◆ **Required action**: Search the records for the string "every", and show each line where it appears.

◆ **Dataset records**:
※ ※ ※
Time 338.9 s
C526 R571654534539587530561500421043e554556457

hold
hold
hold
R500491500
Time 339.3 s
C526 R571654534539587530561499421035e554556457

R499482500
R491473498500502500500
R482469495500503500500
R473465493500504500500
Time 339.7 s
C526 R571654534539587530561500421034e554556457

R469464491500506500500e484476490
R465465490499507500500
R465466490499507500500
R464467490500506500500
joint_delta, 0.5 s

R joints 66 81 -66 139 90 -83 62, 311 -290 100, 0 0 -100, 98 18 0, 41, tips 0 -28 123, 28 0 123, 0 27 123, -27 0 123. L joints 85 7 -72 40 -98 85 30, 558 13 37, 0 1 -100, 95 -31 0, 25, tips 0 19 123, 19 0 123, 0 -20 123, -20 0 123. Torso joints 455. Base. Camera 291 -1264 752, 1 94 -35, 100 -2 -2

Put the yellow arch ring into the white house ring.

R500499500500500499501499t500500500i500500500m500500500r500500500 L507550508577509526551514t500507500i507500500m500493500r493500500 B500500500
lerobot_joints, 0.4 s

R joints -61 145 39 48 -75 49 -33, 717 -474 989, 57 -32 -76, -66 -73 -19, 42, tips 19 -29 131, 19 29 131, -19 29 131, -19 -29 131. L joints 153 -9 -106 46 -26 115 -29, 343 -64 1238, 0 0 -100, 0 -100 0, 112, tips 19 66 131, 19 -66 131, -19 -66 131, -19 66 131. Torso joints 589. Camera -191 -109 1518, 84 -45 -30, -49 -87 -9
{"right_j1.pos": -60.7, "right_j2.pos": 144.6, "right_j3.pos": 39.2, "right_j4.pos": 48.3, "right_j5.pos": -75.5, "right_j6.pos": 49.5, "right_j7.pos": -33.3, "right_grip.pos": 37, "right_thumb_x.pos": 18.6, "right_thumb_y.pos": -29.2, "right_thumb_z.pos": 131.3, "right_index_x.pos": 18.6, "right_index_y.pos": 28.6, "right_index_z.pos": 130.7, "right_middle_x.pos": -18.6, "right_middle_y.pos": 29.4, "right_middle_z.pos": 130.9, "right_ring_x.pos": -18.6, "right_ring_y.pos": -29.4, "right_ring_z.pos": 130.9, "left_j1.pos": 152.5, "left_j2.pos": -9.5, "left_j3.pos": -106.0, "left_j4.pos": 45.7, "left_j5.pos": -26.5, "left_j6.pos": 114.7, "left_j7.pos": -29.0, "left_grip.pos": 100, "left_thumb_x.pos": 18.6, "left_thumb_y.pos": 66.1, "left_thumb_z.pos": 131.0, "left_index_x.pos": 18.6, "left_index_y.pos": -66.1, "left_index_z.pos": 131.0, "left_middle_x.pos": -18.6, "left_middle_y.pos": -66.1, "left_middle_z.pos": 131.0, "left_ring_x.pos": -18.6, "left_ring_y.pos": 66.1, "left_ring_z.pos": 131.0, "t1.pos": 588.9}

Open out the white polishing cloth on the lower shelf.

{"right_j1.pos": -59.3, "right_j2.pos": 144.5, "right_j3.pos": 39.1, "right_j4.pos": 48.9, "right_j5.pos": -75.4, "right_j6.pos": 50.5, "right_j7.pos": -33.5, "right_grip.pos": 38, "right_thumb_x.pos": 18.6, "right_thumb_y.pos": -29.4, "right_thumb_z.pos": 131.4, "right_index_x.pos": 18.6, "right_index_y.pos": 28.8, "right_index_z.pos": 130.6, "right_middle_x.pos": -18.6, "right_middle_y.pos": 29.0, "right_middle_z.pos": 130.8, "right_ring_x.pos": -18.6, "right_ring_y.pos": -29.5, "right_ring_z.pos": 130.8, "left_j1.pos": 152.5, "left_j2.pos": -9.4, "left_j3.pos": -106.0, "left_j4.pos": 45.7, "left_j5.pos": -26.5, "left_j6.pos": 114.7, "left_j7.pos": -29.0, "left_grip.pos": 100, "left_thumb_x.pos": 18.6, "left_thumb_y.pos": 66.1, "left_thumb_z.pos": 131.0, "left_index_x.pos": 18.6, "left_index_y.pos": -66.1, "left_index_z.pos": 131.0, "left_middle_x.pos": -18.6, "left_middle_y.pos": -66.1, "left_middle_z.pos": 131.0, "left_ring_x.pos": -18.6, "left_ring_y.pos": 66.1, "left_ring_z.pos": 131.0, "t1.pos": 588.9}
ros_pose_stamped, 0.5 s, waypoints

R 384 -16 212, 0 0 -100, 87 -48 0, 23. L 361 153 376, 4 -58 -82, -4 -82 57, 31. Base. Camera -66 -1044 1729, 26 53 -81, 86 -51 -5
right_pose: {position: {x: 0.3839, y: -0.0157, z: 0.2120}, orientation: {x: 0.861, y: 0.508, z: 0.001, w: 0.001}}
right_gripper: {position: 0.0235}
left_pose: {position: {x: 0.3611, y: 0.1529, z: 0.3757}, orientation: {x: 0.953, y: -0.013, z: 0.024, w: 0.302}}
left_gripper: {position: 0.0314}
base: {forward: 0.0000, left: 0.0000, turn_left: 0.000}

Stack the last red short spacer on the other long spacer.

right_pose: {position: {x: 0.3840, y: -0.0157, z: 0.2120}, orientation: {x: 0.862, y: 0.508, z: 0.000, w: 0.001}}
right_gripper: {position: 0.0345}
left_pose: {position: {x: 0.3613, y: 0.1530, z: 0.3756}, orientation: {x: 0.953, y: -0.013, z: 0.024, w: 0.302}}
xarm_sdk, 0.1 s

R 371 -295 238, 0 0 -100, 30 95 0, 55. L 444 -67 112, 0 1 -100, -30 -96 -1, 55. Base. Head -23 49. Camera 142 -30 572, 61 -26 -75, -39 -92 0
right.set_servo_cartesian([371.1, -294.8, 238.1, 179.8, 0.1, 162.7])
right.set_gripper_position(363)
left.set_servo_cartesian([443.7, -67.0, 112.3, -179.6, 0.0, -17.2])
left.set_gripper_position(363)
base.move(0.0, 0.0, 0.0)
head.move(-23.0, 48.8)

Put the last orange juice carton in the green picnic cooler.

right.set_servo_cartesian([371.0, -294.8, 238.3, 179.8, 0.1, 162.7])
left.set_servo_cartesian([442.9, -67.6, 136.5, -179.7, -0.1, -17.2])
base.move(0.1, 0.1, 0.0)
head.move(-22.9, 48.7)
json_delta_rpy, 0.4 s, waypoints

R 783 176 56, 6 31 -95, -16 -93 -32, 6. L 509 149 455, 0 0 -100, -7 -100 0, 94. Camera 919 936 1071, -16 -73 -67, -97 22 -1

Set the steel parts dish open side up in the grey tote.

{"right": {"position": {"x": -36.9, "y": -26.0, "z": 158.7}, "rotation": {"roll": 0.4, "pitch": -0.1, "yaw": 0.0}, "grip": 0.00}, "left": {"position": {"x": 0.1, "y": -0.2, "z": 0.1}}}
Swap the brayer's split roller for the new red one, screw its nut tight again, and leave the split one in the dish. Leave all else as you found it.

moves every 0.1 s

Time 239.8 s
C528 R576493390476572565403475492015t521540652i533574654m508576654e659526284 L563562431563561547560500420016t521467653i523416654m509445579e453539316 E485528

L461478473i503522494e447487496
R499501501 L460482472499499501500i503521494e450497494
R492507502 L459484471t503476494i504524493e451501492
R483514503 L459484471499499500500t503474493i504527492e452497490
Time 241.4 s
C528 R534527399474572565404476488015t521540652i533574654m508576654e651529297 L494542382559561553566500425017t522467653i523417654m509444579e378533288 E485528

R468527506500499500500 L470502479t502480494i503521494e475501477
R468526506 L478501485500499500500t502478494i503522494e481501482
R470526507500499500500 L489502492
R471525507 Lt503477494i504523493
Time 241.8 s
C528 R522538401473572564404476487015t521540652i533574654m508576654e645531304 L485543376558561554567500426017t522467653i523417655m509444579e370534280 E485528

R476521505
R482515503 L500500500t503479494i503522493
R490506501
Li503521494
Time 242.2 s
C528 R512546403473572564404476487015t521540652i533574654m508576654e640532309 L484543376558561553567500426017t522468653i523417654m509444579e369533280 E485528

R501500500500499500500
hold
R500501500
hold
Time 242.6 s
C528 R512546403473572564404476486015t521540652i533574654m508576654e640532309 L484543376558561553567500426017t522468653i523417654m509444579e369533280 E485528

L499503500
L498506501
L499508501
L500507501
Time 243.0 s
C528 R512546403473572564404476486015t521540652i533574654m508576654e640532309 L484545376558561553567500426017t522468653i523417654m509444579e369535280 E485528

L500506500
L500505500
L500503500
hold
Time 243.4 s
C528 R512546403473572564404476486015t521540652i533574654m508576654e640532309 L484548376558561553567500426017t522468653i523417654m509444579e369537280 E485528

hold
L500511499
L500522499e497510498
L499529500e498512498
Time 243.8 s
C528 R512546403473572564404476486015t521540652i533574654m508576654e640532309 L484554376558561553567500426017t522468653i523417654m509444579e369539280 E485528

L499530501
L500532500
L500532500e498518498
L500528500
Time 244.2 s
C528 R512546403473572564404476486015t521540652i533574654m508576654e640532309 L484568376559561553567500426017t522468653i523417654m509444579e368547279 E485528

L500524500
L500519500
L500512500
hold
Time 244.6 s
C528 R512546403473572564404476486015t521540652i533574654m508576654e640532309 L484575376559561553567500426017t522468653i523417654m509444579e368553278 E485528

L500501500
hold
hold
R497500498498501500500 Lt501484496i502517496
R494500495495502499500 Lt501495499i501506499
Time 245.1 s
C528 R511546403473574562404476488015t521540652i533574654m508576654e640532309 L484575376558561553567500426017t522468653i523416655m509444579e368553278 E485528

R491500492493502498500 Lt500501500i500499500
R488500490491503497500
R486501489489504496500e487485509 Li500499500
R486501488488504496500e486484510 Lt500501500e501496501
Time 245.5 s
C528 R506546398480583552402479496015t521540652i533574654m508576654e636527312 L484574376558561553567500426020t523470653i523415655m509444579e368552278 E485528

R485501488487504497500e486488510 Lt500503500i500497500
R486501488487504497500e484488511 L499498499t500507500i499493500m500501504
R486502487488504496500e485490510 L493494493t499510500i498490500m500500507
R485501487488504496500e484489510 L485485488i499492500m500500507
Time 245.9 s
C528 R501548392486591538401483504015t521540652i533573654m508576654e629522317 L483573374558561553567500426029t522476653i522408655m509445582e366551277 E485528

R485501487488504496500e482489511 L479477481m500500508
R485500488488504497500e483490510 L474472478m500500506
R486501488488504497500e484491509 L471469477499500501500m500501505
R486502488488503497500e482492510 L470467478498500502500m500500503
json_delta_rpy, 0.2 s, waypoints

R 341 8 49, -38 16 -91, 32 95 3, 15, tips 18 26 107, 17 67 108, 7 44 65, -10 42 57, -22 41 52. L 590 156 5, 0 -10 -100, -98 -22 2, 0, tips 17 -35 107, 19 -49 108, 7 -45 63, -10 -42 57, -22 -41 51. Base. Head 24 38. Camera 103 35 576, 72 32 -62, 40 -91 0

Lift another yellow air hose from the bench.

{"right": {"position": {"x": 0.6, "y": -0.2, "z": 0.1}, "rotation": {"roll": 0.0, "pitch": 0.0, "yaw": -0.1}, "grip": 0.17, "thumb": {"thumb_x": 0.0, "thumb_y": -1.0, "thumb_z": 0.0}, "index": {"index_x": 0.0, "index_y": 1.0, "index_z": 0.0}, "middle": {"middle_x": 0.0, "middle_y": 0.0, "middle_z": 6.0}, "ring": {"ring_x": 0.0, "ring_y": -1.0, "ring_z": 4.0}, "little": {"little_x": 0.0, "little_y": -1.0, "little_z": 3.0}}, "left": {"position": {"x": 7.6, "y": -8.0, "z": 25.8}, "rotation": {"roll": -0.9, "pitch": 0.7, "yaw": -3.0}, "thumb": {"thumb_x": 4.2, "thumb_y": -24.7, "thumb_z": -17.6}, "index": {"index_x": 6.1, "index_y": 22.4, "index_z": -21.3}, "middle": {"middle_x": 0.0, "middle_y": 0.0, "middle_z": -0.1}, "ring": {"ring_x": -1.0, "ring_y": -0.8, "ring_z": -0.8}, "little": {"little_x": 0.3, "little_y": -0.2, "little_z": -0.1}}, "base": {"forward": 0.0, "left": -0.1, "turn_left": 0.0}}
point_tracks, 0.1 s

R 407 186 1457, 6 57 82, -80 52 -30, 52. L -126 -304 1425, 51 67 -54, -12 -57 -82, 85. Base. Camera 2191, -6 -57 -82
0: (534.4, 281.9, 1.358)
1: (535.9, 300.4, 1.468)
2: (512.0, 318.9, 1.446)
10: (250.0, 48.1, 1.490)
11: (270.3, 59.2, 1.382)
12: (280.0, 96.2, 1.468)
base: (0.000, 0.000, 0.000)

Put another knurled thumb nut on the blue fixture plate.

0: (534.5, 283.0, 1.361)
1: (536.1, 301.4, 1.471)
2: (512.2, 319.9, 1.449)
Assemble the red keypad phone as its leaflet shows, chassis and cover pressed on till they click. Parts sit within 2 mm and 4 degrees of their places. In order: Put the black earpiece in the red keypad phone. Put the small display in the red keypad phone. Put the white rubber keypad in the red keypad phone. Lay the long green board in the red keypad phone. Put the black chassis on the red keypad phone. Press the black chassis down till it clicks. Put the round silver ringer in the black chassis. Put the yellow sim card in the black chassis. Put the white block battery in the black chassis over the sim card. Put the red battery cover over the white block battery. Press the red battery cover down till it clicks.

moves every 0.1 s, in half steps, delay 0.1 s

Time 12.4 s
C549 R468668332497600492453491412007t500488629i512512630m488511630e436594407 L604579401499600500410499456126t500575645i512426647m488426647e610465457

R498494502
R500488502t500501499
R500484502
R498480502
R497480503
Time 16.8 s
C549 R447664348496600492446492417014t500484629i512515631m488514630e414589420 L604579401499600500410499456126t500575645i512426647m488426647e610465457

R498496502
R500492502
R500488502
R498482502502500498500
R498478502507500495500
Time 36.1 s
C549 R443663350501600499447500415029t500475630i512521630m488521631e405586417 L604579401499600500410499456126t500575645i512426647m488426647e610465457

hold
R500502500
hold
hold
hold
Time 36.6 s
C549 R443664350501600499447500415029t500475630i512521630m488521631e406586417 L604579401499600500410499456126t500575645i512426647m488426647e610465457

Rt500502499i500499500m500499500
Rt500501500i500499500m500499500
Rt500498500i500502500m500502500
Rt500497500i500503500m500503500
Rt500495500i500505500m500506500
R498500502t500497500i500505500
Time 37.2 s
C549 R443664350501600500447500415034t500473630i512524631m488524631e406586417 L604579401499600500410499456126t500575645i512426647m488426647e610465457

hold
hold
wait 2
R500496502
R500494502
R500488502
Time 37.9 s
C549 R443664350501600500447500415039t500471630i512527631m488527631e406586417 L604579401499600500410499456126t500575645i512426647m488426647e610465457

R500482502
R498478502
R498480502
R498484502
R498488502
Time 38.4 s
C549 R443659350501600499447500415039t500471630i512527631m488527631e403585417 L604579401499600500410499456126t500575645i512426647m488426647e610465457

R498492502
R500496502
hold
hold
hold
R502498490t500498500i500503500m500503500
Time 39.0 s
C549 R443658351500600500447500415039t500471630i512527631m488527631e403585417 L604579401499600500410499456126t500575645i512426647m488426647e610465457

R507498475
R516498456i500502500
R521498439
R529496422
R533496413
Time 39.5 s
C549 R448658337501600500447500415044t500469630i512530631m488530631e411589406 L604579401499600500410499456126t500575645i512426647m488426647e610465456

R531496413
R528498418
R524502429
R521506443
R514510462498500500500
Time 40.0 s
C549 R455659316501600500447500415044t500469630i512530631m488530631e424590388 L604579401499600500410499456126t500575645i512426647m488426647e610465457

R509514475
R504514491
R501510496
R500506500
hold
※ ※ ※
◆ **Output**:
moves every 0.1 s
moves every 0.1 s, in half steps, delay 0.1 s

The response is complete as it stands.